All of this, the crazily ambitious web of physical locations and online supports, is all guided by the philosophical wisdom and cadence of writer and thinker Alain de Botton. The School of Life was, and is still, very much his own passion project, aiming to extend emotional intelligence into our everyday lives. His ambition seemingly to shape how we think about all aspects of who we are and how we interact in all the main areas of potential concern, which he’s identified as work, relationships, sociability, self-knowledge, and calm.
At the core of this mission are the roster of classes, the first step of doing something in real-space with The School of Life. These classes are approachable How-To’s for schooling us in well, umm, our lives, with subjects that we all need like How To Find Love, How to Identify Your Career Potential, and How to Fail (believe me, you need to know how to do this).

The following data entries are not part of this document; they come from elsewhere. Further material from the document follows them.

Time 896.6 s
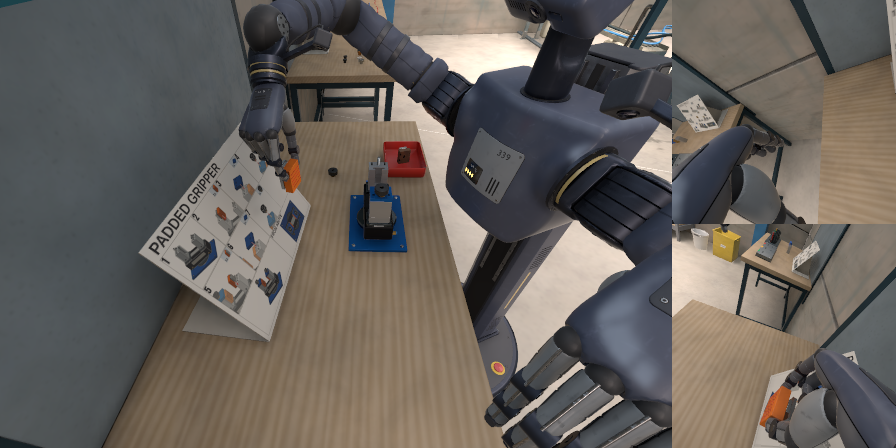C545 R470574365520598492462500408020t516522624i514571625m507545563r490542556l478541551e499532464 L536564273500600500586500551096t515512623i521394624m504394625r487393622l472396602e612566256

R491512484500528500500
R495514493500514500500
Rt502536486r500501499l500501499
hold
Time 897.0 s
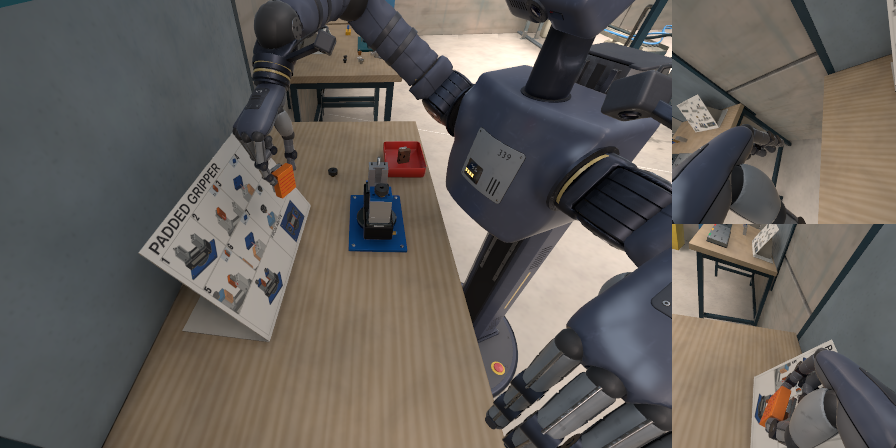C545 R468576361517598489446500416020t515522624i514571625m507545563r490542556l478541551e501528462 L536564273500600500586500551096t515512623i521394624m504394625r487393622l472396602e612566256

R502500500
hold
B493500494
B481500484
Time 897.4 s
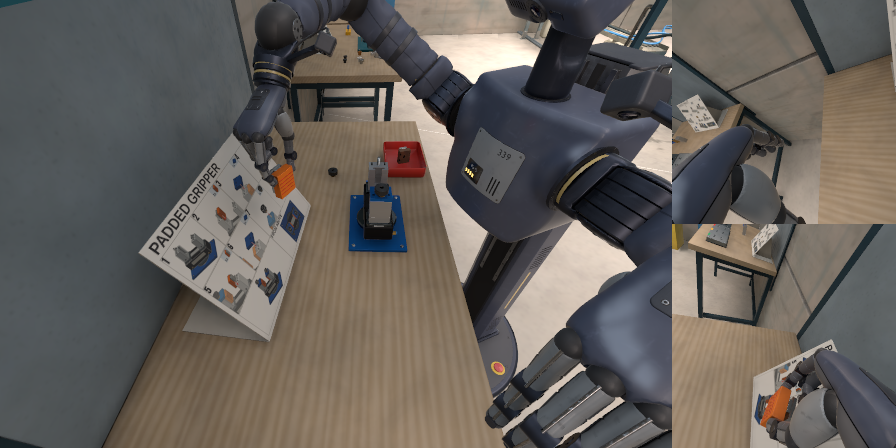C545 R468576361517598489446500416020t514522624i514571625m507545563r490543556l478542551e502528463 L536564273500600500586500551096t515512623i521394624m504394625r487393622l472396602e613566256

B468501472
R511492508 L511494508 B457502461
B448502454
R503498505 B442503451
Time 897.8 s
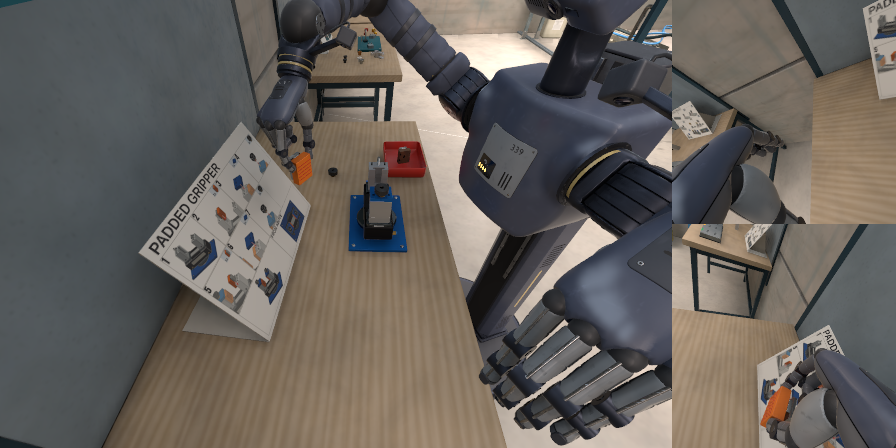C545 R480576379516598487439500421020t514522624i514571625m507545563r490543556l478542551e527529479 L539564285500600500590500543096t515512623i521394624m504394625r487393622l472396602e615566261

I took the class at the London school in How to be More Confident, a mixture of practical techniques and the latest research, with an undertow of stoicism (which I know is having a moment but can be sort of a downer sometimes, less grounding more annoying). Over an afternoon, we were invited to think about what confidence is, practice it by interacting with our fellow students, and learn the techniques to deploy it in our lives. All in a comfortable classroom that made it feel like learning about yourself was as natural as learning about History, or Art, or some other capital letter subject heading. That’s quite an achievement in a country that does this kind of thinking typically behind closed doors of a home kind.
The School of Life is not a bad place to start if you are looking for a very accessible journey into who you are and how you might best function. Choose a class, build a curriculum for yourself, book a bibliotherapy session, and dive deeper and deeper into the gorgeous wisdom of this brand.